"You see there," he said,
pointing to where the wall of a new brick factory arose above the trees
that grew beside the river. "That's a new factory we're building. We're
going to make corn-cutting machines there. The old factory's already too
small. We've sold it to a new company that's going to manufacture bicycles.
Steve Hunter and I sold it. We got twice what we paid for it. When the
bicycle factory's started, he and I'll own the control in that too. I tell
you the town's on the boom."
Tom boasted of his new position in the town and Clara turned and looked
sharply at him and then looked quickly away.

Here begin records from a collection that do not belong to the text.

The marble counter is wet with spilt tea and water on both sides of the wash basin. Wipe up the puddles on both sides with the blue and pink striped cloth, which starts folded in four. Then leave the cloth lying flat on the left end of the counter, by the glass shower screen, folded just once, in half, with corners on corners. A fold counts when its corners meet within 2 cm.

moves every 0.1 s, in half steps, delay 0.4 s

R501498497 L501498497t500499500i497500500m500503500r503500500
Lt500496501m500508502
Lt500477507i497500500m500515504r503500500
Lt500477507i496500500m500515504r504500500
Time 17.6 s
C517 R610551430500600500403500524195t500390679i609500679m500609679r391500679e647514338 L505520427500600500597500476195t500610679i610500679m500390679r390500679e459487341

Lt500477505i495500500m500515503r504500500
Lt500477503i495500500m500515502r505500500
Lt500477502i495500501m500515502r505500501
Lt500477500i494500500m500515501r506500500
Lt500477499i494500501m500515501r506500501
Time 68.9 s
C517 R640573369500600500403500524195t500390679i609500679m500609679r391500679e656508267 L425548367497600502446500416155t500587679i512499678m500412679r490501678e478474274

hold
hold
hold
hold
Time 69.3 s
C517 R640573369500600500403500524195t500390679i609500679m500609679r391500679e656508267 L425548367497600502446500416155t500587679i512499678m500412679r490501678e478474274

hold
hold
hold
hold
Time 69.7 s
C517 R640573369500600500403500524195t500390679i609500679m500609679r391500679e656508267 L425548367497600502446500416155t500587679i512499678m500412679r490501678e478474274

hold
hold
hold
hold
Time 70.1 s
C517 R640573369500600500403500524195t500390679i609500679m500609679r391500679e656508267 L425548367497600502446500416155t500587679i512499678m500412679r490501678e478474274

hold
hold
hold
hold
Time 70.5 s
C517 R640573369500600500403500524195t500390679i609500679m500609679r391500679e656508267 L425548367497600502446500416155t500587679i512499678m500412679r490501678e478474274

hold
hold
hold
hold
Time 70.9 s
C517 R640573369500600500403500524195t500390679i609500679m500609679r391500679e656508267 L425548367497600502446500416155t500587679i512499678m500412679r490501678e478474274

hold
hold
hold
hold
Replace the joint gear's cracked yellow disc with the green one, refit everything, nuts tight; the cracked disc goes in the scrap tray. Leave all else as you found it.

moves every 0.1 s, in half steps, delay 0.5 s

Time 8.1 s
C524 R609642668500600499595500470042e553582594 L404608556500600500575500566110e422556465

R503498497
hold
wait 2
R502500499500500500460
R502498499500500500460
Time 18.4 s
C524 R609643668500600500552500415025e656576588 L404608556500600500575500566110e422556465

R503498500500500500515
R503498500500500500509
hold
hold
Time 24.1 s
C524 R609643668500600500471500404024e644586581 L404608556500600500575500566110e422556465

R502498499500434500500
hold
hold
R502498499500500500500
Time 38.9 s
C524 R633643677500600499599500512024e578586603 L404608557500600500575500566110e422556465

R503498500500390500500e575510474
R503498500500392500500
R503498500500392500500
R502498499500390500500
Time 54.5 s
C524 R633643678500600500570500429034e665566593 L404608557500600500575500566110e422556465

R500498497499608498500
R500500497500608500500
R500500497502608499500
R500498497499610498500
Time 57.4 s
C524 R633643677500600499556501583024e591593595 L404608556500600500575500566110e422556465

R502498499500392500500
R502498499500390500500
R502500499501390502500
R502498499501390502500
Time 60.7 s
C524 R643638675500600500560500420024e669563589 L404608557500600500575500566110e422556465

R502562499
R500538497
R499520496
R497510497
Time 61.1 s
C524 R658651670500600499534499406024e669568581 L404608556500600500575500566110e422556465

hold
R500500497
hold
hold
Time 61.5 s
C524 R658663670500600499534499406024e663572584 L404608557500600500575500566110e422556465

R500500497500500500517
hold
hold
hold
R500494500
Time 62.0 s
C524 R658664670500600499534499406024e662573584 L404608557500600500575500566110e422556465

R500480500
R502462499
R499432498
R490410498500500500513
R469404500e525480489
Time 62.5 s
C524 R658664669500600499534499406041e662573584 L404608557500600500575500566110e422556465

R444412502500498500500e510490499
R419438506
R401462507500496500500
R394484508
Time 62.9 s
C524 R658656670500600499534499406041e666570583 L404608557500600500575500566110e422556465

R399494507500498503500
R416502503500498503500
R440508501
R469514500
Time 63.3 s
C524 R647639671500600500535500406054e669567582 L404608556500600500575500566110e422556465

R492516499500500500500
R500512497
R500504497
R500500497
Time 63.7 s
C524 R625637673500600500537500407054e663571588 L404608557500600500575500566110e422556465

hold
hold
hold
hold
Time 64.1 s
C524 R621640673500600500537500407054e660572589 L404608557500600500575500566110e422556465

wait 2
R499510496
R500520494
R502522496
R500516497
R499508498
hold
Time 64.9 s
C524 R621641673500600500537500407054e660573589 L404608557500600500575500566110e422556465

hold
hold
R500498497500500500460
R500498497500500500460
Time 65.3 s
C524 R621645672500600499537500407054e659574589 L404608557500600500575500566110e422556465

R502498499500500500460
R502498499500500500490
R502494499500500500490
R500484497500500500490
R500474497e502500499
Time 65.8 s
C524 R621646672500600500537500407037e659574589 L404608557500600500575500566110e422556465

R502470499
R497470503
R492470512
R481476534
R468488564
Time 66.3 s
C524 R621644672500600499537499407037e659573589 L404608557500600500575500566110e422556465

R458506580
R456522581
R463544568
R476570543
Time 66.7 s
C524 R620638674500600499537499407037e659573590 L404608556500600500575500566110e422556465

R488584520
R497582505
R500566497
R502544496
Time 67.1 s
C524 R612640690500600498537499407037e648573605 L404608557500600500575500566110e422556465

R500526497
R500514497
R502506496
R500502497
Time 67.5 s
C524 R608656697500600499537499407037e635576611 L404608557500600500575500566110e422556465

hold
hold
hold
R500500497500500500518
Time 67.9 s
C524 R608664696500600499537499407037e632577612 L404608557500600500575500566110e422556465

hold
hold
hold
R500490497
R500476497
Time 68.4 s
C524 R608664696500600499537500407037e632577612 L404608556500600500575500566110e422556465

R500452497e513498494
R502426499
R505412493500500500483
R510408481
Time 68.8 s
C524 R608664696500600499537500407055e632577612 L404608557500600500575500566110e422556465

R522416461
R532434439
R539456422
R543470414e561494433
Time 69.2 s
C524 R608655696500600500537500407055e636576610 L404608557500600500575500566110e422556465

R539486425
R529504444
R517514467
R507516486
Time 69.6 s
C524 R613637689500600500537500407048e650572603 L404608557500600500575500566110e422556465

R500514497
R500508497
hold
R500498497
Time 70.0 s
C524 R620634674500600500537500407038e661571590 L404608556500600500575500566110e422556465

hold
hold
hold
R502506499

He was annoyed by the action
and a flush of anger came to his cheeks. A side of his character his
daughter had never seen before came to the surface. When he was a simple
farmer he had been too shrewd to attempt to play the aristocrat with his
farm hands, but often, as he went about the barns and as he drove along
country roads and saw men at work in his fields, he had felt like a prince
in the presence of his vassals. Now he talked like a prince. It was that
that had startled Clara. There was about him an indefinable air of princely
prosperity. When she turned to look at him she noticed for the first time
how much his person had also changed. Like Steve Hunter he was beginning
to grow fat. The lean hardness of his cheeks had gone, his jaws seemed
heavier, even his hands had changed their color.